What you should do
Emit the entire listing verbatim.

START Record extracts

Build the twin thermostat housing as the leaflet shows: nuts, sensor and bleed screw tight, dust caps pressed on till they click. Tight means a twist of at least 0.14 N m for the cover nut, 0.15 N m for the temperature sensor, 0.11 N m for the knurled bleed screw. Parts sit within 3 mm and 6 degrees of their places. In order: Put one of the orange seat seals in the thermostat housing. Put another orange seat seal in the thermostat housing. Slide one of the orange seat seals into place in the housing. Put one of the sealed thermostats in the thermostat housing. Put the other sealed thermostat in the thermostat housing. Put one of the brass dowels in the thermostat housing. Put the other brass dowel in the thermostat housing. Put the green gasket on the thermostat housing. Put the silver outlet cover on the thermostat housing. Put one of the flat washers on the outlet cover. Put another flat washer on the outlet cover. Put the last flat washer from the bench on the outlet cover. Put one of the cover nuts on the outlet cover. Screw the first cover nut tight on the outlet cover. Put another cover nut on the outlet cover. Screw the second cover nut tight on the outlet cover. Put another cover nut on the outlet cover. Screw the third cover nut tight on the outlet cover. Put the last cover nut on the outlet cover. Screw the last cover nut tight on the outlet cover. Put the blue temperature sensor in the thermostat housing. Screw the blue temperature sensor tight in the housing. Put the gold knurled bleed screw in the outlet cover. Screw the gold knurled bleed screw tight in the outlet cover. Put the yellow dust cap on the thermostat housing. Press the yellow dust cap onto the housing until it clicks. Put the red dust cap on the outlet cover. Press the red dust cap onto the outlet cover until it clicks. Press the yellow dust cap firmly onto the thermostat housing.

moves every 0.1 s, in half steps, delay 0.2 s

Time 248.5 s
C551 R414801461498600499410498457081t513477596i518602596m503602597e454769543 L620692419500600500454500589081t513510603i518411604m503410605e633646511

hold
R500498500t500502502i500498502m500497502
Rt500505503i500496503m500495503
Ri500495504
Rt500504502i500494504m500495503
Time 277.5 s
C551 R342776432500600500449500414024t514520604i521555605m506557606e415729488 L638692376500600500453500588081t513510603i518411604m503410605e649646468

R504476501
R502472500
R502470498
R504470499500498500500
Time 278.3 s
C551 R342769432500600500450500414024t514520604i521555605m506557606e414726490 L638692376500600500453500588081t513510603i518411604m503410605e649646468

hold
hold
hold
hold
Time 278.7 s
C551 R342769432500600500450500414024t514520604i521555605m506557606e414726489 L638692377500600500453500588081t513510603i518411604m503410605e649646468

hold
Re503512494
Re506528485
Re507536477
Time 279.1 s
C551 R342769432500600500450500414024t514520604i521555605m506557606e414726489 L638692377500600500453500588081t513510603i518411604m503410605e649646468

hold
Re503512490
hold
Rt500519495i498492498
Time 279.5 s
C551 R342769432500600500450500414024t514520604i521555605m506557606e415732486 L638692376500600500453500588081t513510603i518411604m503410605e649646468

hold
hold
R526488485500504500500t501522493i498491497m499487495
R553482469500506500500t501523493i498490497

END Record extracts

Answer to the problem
Build the twin thermostat housing as the leaflet shows: nuts, sensor and bleed screw tight, dust caps pressed on till they click. Tight means a twist of at least 0.14 N m for the cover nut, 0.15 N m for the temperature sensor, 0.11 N m for the knurled bleed screw. Parts sit within 3 mm and 6 degrees of their places. In order: Put one of the orange seat seals in the thermostat housing. Put another orange seat seal in the thermostat housing. Slide one of the orange seat seals into place in the housing. Put one of the sealed thermostats in the thermostat housing. Put the other sealed thermostat in the thermostat housing. Put one of the brass dowels in the thermostat housing. Put the other brass dowel in the thermostat housing. Put the green gasket on the thermostat housing. Put the silver outlet cover on the thermostat housing. Put one of the flat washers on the outlet cover. Put another flat washer on the outlet cover. Put the last flat washer from the bench on the outlet cover. Put one of the cover nuts on the outlet cover. Screw the first cover nut tight on the outlet cover. Put another cover nut on the outlet cover. Screw the second cover nut tight on the outlet cover. Put another cover nut on the outlet cover. Screw the third cover nut tight on the outlet cover. Put the last cover nut on the outlet cover. Screw the last cover nut tight on the outlet cover. Put the blue temperature sensor in the thermostat housing. Screw the blue temperature sensor tight in the housing. Put the gold knurled bleed screw in the outlet cover. Screw the gold knurled bleed screw tight in the outlet cover. Put the yellow dust cap on the thermostat housing. Press the yellow dust cap onto the housing until it clicks. Put the red dust cap on the outlet cover. Press the red dust cap onto the outlet cover until it clicks. Press the yellow dust cap firmly onto the thermostat housing.

moves every 0.1 s, in half steps, delay 0.2 s

Time 248.5 s
C551 R414801461498600499410498457081t513477596i518602596m503602597e454769543 L620692419500600500454500589081t513510603i518411604m503410605e633646511

hold
R500498500t500502502i500498502m500497502
Rt500505503i500496503m500495503
Ri500495504
Rt500504502i500494504m500495503
Time 277.5 s
C551 R342776432500600500449500414024t514520604i521555605m506557606e415729488 L638692376500600500453500588081t513510603i518411604m503410605e649646468

R504476501
R502472500
R502470498
R504470499500498500500
Time 278.3 s
C551 R342769432500600500450500414024t514520604i521555605m506557606e414726490 L638692376500600500453500588081t513510603i518411604m503410605e649646468

hold
hold
hold
hold
Time 278.7 s
C551 R342769432500600500450500414024t514520604i521555605m506557606e414726489 L638692377500600500453500588081t513510603i518411604m503410605e649646468

hold
Re503512494
Re506528485
Re507536477
Time 279.1 s
C551 R342769432500600500450500414024t514520604i521555605m506557606e414726489 L638692377500600500453500588081t513510603i518411604m503410605e649646468

hold
Re503512490
hold
Rt500519495i498492498
Time 279.5 s
C551 R342769432500600500450500414024t514520604i521555605m506557606e415732486 L638692376500600500453500588081t513510603i518411604m503410605e649646468

hold
hold
R526488485500504500500t501522493i498491497m499487495
R553482469500506500500t501523493i498490497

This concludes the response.